Fall in Japanese investment 'set to continue'

By Li Xiang (China Daily) Updated: 2015-06-18 06:58

Japanese companies will keep scaling back investment in China due to a poorer economic outlook, but the improved political climate between the countries will help to prop up investment activities, Japanese trade officials said on Wednesday.

"The prospect this year remains gloomy in terms of the number of Japanese investment projects in China, which is unlikely to rebound to the previous high level," said Yoshihisa Tabata, director-general of the Beijing office of the Japan External Trade Organization.

Tabata was speaking at a news conference held by the Japanese Chamber of Commerce and Industry in China to mark the release of its annual white paper on Japanese enterprises operating in China.

According to the paper, 46.5 percent of Japanese companies intend to expand their operations in China in the next two years, compared with 66.8 percent in 2011. It cited a survey conducted by the Japanese organization in October and November.

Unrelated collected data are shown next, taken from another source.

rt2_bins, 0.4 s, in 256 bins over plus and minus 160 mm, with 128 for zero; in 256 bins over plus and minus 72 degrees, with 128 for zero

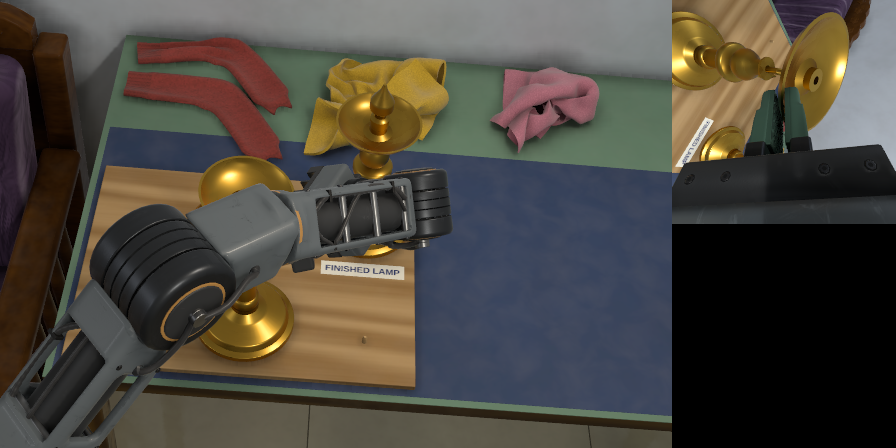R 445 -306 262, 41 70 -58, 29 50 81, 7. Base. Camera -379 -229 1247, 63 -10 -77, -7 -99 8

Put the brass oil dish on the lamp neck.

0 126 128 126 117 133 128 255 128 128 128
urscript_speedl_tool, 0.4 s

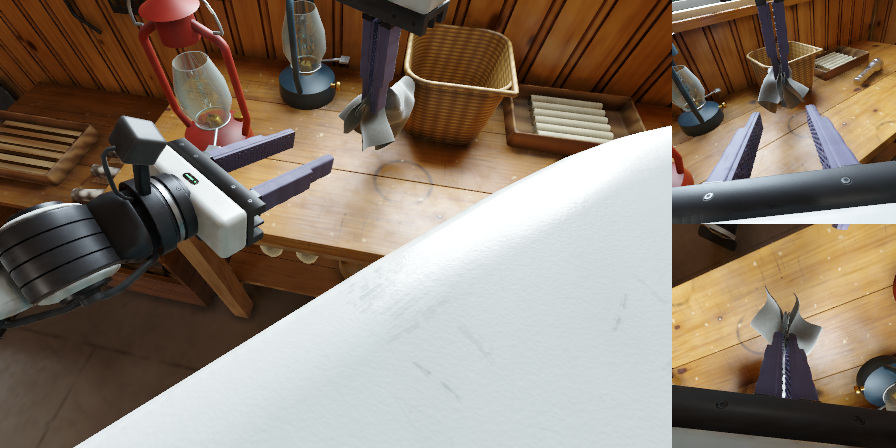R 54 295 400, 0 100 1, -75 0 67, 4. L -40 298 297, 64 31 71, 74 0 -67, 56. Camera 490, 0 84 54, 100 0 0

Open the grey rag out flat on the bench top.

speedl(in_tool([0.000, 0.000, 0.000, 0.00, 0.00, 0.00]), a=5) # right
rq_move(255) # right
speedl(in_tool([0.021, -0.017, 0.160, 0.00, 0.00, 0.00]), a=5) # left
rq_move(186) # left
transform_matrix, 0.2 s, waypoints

The white paper, first published in 2010, analyzes critical issues facing Japanese companies in various sectors and regions in China.

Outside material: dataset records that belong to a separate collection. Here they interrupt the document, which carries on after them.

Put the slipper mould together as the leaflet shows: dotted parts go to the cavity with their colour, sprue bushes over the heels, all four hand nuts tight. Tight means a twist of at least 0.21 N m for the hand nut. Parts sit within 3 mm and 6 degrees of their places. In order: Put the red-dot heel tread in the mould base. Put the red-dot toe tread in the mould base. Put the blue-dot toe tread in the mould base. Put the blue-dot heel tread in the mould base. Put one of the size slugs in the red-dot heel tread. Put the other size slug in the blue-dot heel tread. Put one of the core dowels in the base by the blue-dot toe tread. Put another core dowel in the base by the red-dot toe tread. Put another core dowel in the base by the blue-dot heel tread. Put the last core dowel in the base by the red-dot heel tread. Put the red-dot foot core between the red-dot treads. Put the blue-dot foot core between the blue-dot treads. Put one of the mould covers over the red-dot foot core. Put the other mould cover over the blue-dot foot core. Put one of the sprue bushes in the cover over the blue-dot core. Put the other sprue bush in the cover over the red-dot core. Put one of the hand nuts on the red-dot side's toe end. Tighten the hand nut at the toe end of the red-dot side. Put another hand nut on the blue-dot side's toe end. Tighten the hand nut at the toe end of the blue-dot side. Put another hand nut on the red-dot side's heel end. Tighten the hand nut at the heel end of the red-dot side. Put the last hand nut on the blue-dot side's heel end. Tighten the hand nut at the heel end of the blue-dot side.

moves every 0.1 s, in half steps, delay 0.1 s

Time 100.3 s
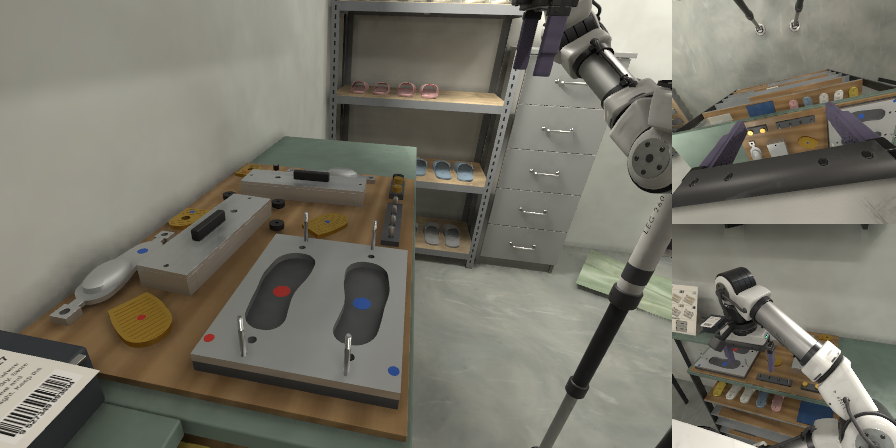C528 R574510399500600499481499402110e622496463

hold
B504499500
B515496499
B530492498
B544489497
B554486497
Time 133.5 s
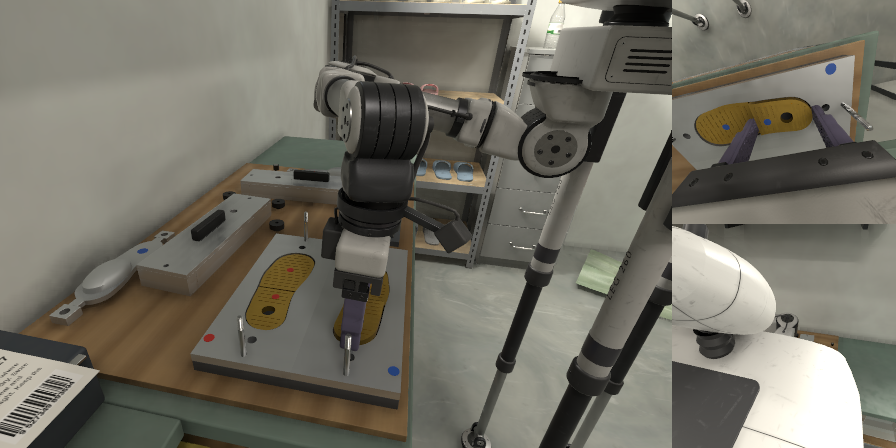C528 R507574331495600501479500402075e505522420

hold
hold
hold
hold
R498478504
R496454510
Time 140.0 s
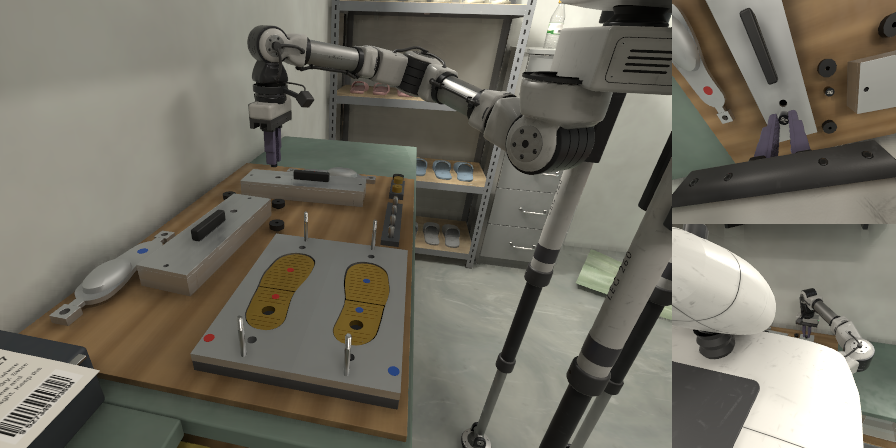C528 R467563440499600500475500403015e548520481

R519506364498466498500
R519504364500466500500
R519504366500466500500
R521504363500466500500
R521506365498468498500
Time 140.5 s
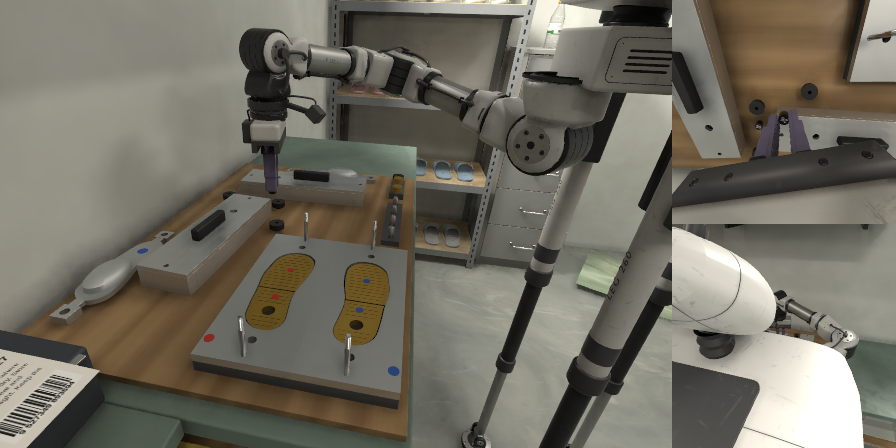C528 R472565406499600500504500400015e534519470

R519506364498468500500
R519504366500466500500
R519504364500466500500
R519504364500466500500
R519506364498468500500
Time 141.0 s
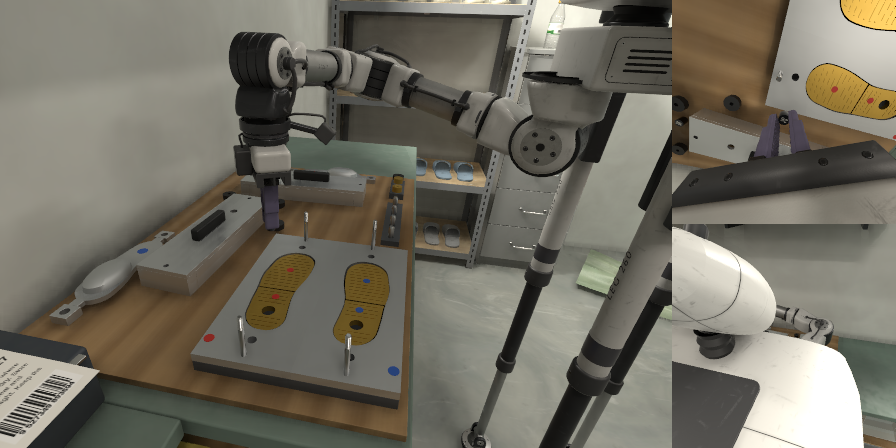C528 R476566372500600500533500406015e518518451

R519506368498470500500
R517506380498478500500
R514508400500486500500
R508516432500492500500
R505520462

In the first four months of this year, Japanese investment in China stood at $1.44 billion, a year-on-year fall of 7.8 percent, according to the Chinese Ministry of Commerce.

The trend is likely to continue this year due to the slower Chinese economy, rising labor costs and depreciation of the yen, according to analysts.

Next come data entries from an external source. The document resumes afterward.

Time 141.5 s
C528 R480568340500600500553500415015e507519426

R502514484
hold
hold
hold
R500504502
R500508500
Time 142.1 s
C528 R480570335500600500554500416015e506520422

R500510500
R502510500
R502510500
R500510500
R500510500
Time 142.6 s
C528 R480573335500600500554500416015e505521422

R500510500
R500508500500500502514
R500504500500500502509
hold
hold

Last year, the value of Japanese investment in China contracted by nearly 40 percent to $4.3 billion.

But Kazuaki Tanaka, chairman of the Japanese chamber in China, said economic activities will benefit from improved bilateral political relations.

This was demonstrated by the recent meeting between President Xi Jinping and Japanese Prime Minister Shinzo Abe and the visit to China last month by a 3,000-member Japanese delegation.

Tanaka said Japan wants to sign the China-Japan-South Korea Free Trade Agreement as soon as possible.

China remains a key market with vast potential for Japanese companies focusing on Chinese consumer markets, although the country's appeal is declining for export-oriented Japanese enterprises, Tabata added.

Wang Zhile, a researcher at the Chinese Academy of International Trade and Economic Cooperation, said declining Japanese investment reflects the overall trend of foreign direct investment in China, which has entered a period of slower growth.

Wang said the value of Japanese investment in Southeast Asian countries is double the value of such investment in China, which should serve as an alarm for China's top policymakers.